Degrowth and the falling rate of profit
Why is degrowth wrong from a Marxist perspective? Let me explain with the fractions below.
73/105 (69%), 55/74 (74%), 39/49 (80%), 21/23 (91%), 13/10 (130%)
Anyone trained in Marxist economics should recognize this immediately. For the uninitiated (and don’t worry Marxism isn’t exactly a badge of honor anymore) these are hypothetical ratios for either the rate of surplus value or the rate of profit. It doesn’t matter which one, both make the same point.
In Marxist economics, value is comprised of three parts: constant capital (c), variable capital (v), and surplus value (s) for the formula
C = s +c +v
Constant capital (or fixed capital) is machines, technology, and PPE.

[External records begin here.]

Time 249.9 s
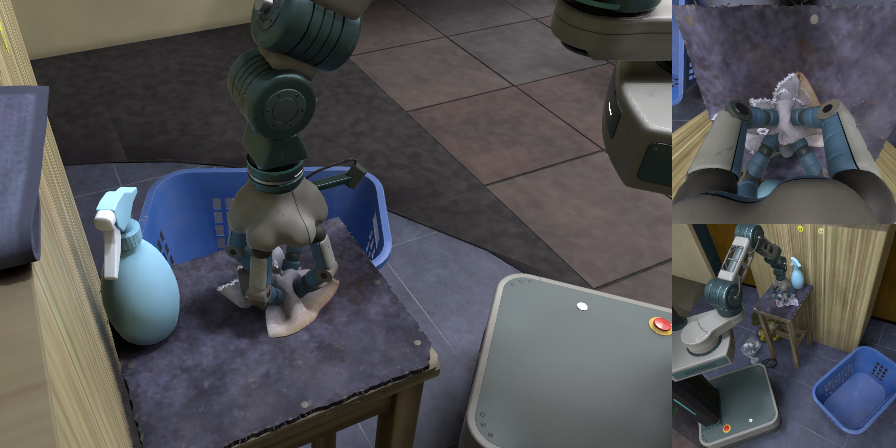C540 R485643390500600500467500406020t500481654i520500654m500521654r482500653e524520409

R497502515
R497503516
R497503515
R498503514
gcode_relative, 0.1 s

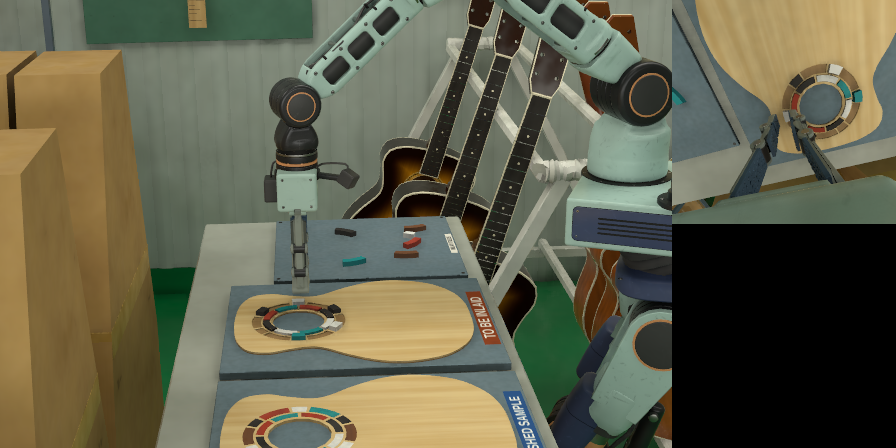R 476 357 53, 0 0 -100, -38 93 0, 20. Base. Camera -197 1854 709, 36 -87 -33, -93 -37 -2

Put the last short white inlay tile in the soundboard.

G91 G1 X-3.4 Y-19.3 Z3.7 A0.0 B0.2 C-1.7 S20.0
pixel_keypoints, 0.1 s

Variable capital is the amount of compensation to workers
And surplus is the additional value created via the labor process.
The rate of surplus value ie the degree of exploitation is calculated as the ratio of s/v, that is how much new value is made over and above the level of worker compensation.

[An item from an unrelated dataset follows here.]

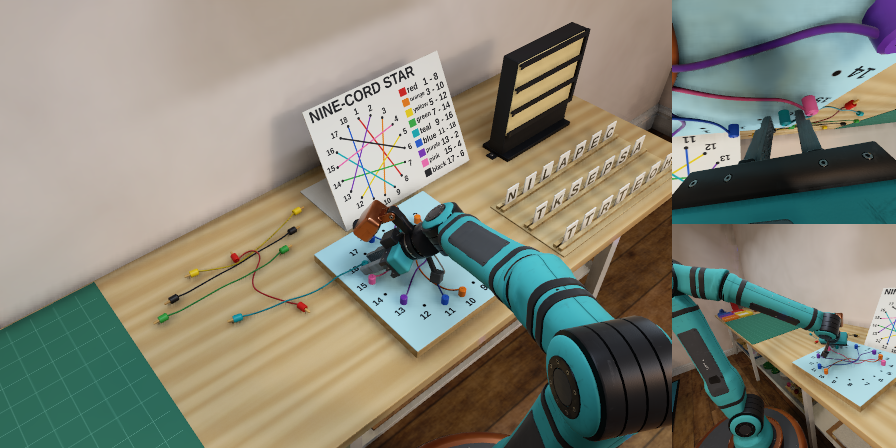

The rate of profit is the ratio between surplus and constant capital, or s/c.
Now reconsider the fractions above. When the denominator s rises relative to the numerator c (or v) it means more exploitation and more profit for the capitalist. This is true regardless of the size of the total capital.
In fact smaller capitals tend to yield higher rates of profit and be more exploitative because they are easier to reproduce and require less fixed capital investment (in Marxist terms they have lower organic composition of capital).
Why does this definitively prove degrowth wrong to the point that the whole issue should have been put to rest decades ago?
Because degrowthers want to reduce the size of the fraction without addressing what’s really important, the ratio. And moreover the fact that the rate of profit especially in fact tends to fall as the size of capital increases.
Conversely, reducing the size of the stock of capital, or the denominator c, under capitalist relations in fact simply increases exploitation and raises the rate of profit!
So what the real solution to the degrowth trap? From the perspective of the falling rate of profit, it logically follows that it would be to reduce the size of (s) and raise that of (c) especially in proportion to each other. In other words it means very simply mechanization and rising wages. More specifically this means an increased power of labor (over production as well as political power) alongside mechanization that is subject to the rational planned control of workers (ie operates toward meeting real need rather than just profit).
This and only this would reduce the rate of profit to unsustainable levels in contrast to degrowth which in its current form will only simply raise it through increased worker exploration and impoverishment.
The ruling class as a matter of fact has already long ago grasped this and have thus embraced degrowth as their most recent iteration of Malthusian depopulation policies.